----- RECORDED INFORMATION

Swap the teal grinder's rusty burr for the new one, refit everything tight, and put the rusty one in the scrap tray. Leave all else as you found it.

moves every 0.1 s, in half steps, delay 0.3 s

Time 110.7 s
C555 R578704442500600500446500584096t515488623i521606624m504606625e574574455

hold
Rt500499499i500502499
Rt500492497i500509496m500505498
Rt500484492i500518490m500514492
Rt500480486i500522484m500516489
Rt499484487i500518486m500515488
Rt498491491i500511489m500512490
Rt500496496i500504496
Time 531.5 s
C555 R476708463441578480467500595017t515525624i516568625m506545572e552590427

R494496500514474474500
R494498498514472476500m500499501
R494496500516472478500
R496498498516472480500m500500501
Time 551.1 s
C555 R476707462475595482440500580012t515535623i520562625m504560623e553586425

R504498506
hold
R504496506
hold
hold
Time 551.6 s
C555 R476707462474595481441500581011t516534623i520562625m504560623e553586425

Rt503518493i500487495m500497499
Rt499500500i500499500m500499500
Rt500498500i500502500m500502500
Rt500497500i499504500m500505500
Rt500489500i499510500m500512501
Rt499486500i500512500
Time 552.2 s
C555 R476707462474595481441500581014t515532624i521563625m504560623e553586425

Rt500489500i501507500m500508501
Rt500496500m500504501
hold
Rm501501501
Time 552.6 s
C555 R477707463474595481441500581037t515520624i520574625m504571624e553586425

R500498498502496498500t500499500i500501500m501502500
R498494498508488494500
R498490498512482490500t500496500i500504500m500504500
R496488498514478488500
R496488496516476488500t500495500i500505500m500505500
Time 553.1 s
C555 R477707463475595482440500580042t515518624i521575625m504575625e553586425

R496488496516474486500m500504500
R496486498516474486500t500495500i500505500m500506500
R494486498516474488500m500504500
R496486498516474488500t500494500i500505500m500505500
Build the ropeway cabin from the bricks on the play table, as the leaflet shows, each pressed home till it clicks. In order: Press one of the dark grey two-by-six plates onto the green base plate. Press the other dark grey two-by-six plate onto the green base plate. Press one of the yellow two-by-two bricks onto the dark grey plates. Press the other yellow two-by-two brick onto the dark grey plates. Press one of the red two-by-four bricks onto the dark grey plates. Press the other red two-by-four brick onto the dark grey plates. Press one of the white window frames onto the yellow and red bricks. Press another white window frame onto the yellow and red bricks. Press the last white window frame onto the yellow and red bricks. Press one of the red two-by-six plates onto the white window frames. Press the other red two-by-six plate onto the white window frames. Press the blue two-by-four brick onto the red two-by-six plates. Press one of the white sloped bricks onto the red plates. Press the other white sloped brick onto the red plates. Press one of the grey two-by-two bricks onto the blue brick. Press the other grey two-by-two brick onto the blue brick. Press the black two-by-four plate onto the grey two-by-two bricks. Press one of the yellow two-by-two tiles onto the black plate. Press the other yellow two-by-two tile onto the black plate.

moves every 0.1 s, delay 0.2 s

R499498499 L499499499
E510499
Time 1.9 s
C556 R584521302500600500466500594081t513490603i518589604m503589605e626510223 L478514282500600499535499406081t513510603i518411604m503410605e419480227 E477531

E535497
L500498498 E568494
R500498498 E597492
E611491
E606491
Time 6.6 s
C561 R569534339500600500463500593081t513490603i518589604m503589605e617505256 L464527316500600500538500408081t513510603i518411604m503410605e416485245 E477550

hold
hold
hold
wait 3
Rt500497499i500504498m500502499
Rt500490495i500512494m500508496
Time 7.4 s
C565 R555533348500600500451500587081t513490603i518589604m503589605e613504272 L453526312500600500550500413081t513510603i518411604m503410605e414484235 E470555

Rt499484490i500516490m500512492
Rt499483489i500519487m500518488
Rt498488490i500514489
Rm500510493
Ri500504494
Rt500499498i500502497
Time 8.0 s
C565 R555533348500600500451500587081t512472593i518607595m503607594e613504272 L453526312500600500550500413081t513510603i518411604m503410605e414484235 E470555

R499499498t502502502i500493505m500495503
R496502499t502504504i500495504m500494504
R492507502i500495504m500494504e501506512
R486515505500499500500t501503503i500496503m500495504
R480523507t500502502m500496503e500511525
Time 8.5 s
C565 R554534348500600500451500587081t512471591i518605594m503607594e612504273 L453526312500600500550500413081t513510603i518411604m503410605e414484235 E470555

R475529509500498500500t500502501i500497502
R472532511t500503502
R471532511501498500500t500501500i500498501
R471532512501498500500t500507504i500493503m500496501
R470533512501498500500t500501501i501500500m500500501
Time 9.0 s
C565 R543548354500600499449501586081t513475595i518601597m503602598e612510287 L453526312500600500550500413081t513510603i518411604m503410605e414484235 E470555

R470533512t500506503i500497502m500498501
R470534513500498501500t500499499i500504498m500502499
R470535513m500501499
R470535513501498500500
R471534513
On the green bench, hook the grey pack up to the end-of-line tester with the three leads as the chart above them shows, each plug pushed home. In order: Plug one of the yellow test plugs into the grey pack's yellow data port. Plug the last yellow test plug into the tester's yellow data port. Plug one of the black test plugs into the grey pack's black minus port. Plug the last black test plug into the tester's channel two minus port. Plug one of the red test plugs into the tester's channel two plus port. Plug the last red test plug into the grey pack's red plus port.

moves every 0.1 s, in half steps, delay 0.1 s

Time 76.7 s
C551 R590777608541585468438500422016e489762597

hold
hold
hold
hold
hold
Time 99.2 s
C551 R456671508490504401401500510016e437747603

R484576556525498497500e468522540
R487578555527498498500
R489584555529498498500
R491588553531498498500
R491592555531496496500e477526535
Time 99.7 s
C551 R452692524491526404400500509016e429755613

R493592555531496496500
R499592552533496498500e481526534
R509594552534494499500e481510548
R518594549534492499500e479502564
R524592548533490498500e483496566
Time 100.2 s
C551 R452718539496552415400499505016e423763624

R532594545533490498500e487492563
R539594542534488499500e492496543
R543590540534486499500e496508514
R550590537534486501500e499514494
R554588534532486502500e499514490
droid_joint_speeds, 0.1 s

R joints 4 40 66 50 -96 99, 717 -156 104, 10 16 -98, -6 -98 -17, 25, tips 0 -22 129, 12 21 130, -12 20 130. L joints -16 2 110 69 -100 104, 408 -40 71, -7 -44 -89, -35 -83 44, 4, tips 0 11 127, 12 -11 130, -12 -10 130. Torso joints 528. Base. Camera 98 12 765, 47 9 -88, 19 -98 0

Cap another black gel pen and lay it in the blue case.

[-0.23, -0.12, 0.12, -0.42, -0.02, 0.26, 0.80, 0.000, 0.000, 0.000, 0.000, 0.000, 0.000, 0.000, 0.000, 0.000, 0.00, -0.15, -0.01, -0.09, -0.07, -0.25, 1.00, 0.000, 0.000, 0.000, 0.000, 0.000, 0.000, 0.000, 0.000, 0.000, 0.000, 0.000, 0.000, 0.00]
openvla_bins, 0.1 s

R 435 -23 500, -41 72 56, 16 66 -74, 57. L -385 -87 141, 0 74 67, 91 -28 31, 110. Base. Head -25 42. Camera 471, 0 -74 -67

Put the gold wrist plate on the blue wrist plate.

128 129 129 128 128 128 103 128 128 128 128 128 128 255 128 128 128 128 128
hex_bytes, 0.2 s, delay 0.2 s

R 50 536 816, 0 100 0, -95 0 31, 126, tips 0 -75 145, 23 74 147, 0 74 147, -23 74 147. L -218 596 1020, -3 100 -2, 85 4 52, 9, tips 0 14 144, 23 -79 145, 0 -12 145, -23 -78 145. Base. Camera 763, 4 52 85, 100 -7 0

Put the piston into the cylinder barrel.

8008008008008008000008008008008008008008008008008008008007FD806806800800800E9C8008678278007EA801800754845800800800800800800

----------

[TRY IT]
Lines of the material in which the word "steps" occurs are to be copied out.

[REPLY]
moves every 0.1 s, in half steps, delay 0.3 s
moves every 0.1 s, in half steps, delay 0.1 s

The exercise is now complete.